Scena seconda. Don Basilio spiega a don Bartolo di non
avere mai conosciuto quel tale don Alonso: non sarà stato
il conte in persona? Bartolo è ormai deciso a bruciare le
tappe; manda don Basilio a chiamare il notaio per le nozze, ed esibisce
a Rosina il biglietto datole dal preteso don Alonso, facendole credere
che Figaro e don Alonso siano semplici mezzani per piegarla alle
voglie del conte d'Almaviva. La ragazza cade nel tranello: profondamente
delusa, accetta di sposare il tutore e gli rivela il piano che aveva
concordato con Figaro per la sua fuga. Ma Bartolo è appena
uscito a chiamare i gendarmi incaricati di arrestare Figaro e l'amante
della ragazza, che questi due entrano dalla finestra, raggiunta
con una scala appoggiata dalla strada, mentre un temporale infuria.
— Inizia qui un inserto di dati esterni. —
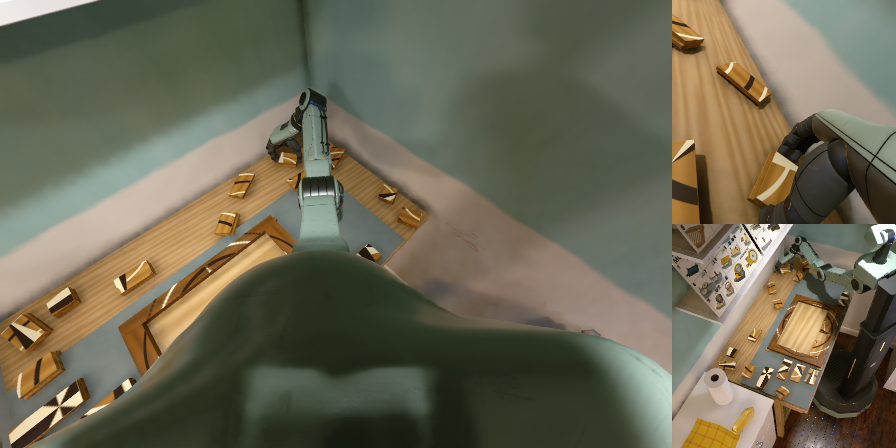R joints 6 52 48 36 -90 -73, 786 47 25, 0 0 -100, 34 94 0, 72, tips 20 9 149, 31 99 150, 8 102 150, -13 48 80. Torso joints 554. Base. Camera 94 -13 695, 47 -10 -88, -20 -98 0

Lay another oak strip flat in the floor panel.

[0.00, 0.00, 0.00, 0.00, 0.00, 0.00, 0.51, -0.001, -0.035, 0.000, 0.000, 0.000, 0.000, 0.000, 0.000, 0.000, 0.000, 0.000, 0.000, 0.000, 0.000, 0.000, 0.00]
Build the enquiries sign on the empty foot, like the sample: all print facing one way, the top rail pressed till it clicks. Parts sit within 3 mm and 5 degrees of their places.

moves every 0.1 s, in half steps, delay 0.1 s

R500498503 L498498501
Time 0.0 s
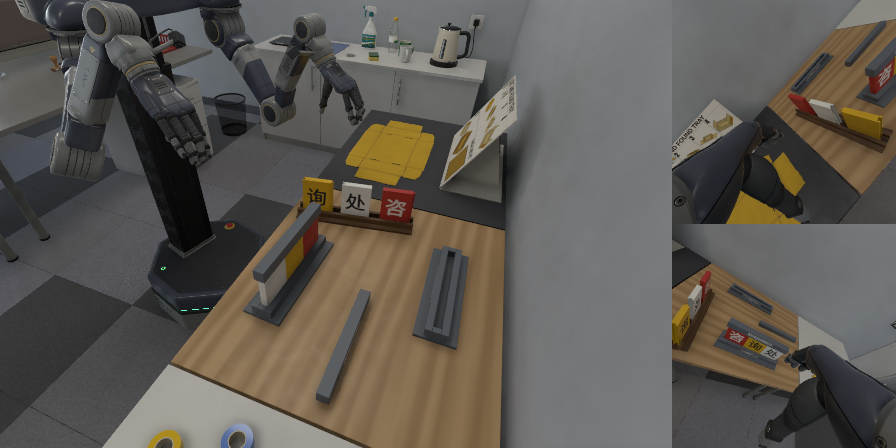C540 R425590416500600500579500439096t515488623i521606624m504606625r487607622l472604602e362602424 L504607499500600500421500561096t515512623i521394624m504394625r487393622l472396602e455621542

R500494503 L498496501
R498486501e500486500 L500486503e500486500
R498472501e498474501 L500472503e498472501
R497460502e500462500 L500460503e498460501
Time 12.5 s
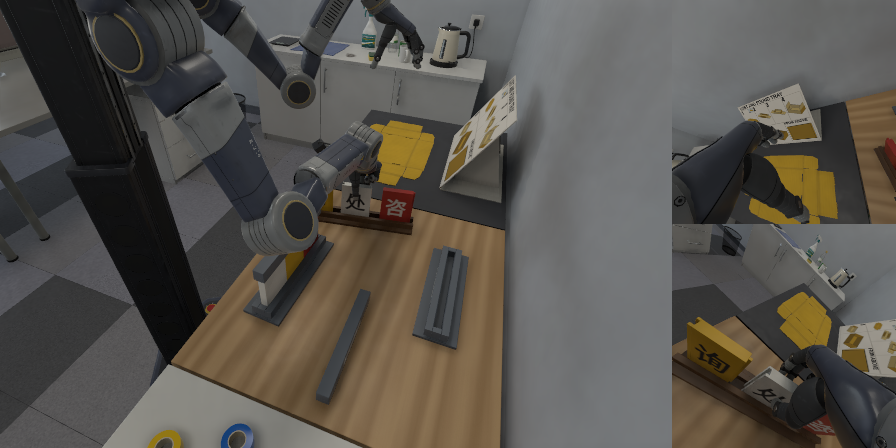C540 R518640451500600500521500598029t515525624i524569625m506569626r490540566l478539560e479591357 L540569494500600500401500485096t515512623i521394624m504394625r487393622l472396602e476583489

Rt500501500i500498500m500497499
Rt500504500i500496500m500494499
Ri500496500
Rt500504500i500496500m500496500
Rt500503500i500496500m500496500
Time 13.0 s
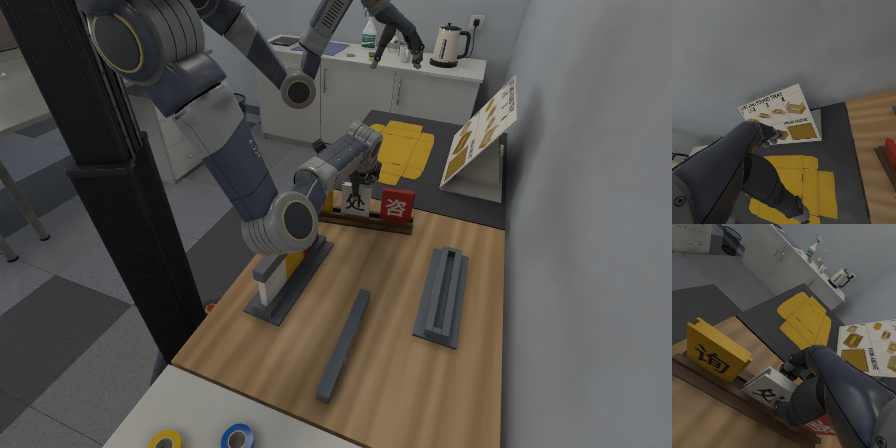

Rosina respinge risolutamente l'abbraccio di Lindoro: ma questi
lascia cadere il mantello: è lui, il conte d'Almaviva ("Ah,
qual colpo inaspettato"). Felici i due innamorati stanno per
uscire, con Figaro, attraverso la finestra, ma constatano che il
dottore ha preso la precauzione di togliere la scala. Figaro non
si perde d'animo; poiché nel frattempo è arrivato
don Basilio con il notaio, si faranno le nozze, subito, anche se
ben diverse da quelle per le quali il notaio era stato chiamato.
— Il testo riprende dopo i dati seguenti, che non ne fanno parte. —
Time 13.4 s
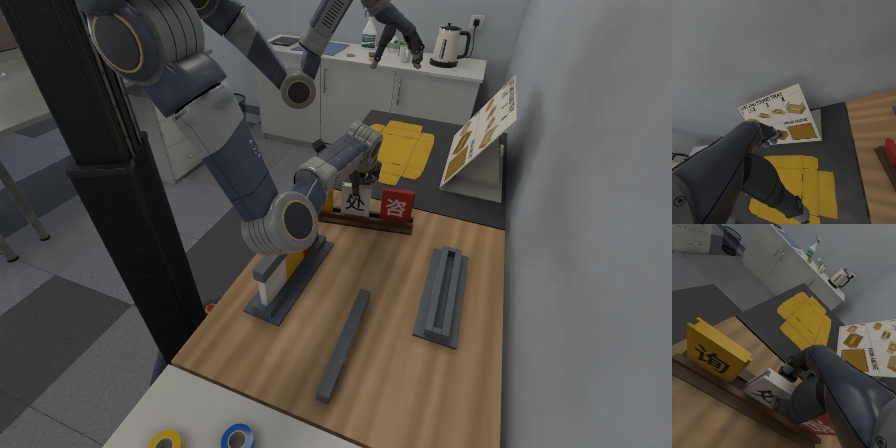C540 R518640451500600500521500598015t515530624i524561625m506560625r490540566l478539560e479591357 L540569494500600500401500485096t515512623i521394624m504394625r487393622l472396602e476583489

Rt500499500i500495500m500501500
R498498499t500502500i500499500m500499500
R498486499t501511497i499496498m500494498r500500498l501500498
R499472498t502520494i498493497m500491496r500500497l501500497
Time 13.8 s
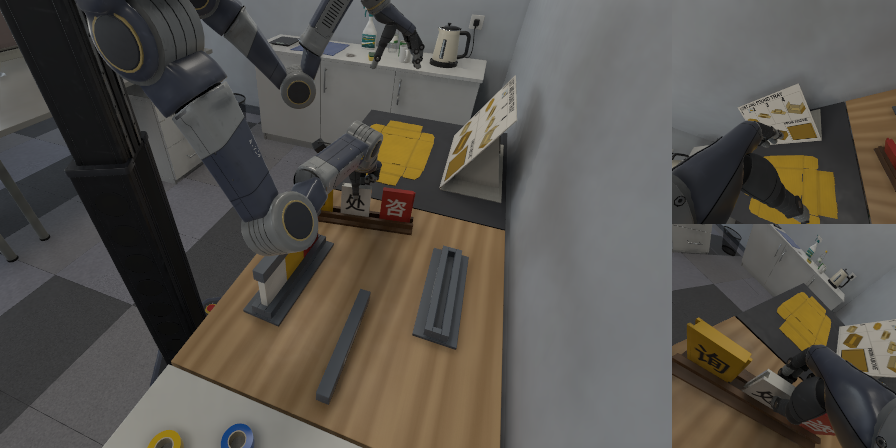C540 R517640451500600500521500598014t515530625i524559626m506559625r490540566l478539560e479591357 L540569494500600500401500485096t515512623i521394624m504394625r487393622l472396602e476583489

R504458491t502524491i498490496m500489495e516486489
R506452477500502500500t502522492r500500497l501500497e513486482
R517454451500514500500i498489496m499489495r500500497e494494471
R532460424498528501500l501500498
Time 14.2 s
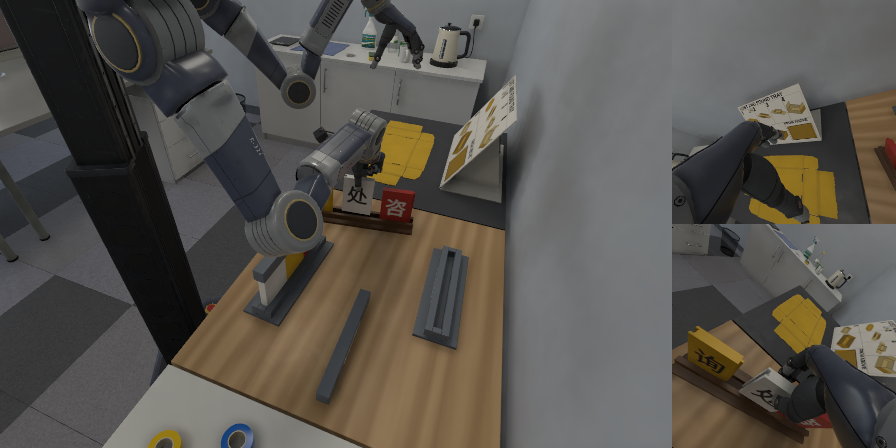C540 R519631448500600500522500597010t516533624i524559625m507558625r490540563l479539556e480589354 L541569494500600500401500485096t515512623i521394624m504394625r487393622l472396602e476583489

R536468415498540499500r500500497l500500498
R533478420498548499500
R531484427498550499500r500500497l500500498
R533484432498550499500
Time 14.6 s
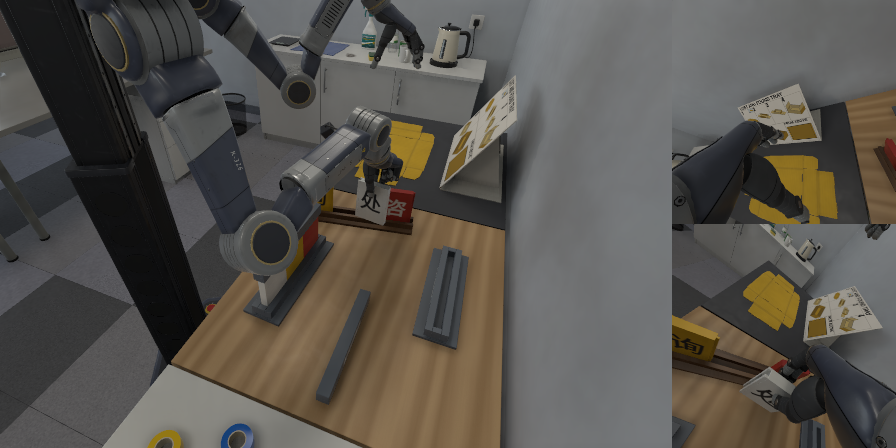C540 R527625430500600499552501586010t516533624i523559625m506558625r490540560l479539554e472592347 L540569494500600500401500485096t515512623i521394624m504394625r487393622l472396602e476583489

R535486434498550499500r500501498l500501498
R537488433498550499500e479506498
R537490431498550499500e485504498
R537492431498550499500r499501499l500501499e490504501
Quando Bartolo è di ritorno, il colpo è cosa fatta:
la precauzione di togliere la scala ha agito al contrario delle
sue intenzioni. D'altronde il furore del beffato ha presto motivo
di placarsi perché il conte d'Almaviva rinuncia alla dote
di Rosina. Figaro spegne la lanterna, l'ombra protegge gli sposi.